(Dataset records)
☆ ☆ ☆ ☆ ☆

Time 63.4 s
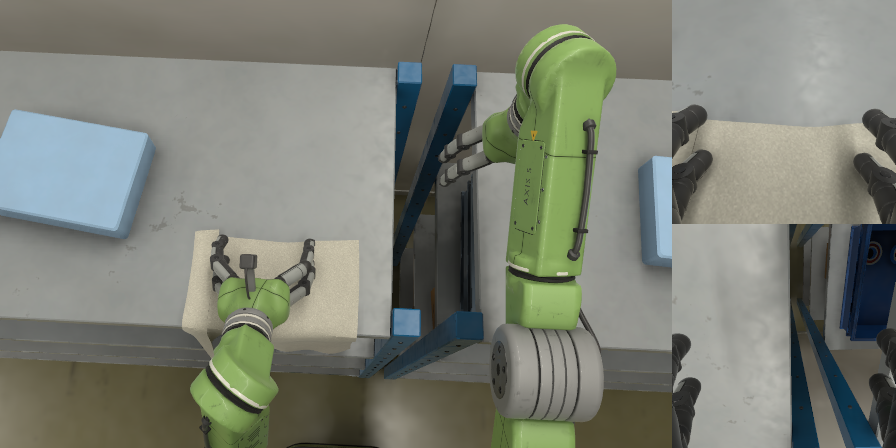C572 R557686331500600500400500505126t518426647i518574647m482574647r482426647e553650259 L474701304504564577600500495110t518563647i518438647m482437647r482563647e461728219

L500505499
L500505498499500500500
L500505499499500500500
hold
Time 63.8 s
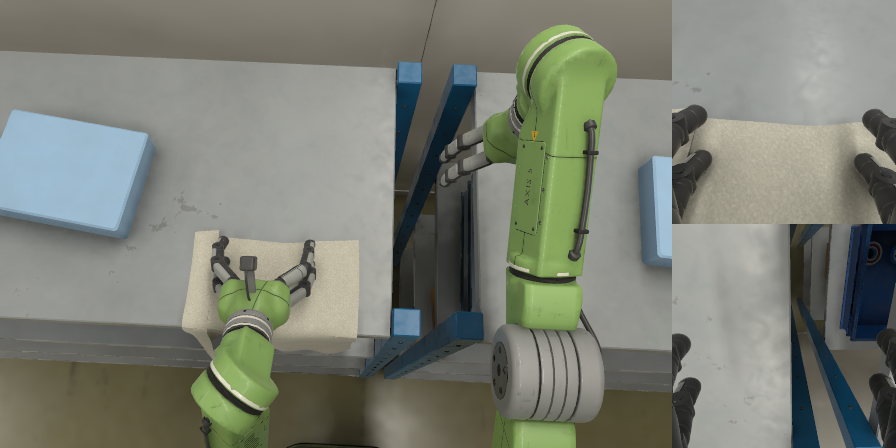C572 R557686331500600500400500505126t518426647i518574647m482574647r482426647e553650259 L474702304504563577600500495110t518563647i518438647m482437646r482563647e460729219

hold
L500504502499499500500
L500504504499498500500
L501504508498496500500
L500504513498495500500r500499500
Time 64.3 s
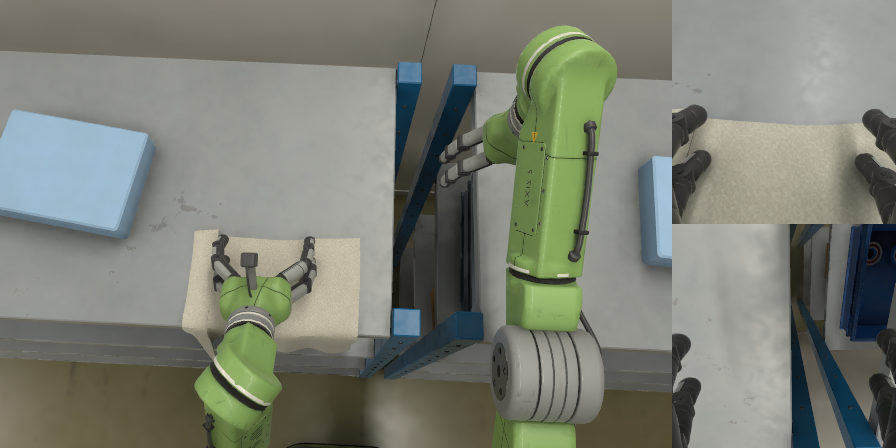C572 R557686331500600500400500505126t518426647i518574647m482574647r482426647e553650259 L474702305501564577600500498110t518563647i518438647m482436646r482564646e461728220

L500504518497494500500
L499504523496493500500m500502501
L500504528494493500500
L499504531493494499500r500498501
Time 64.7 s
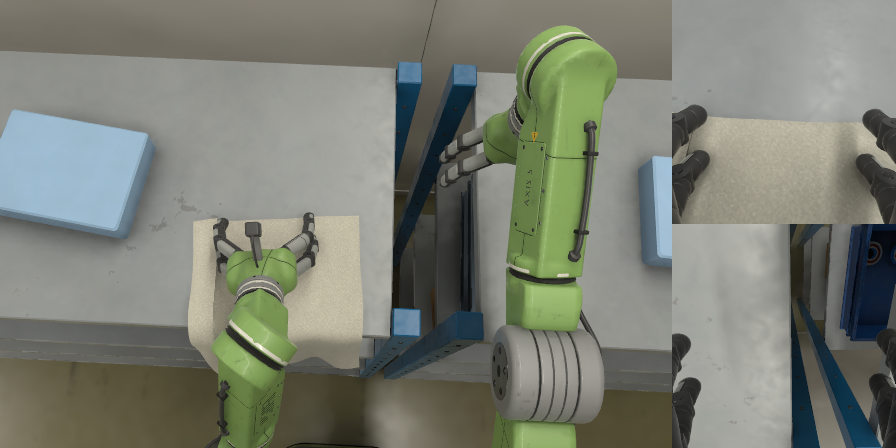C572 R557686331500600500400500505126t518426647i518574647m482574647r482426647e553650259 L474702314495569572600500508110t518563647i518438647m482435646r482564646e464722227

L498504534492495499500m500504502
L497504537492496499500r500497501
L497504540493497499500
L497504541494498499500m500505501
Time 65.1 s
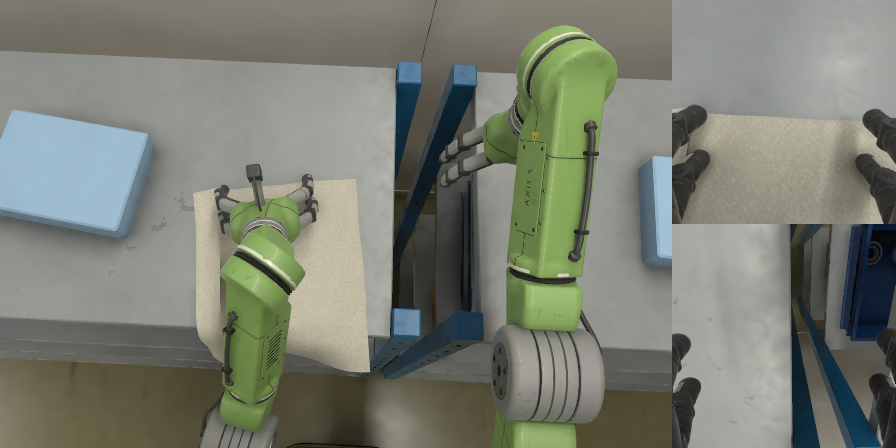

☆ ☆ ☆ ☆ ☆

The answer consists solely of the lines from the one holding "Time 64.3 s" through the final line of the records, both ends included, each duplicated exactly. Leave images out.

Time 64.3 s
C572 R557686331500600500400500505126t518426647i518574647m482574647r482426647e553650259 L474702305501564577600500498110t518563647i518438647m482436646r482564646e461728220

L500504518497494500500
L499504523496493500500m500502501
L500504528494493500500
L499504531493494499500r500498501
Time 64.7 s
C572 R557686331500600500400500505126t518426647i518574647m482574647r482426647e553650259 L474702314495569572600500508110t518563647i518438647m482435646r482564646e464722227

L498504534492495499500m500504502
L497504537492496499500r500497501
L497504540493497499500
L497504541494498499500m500505501
Time 65.1 s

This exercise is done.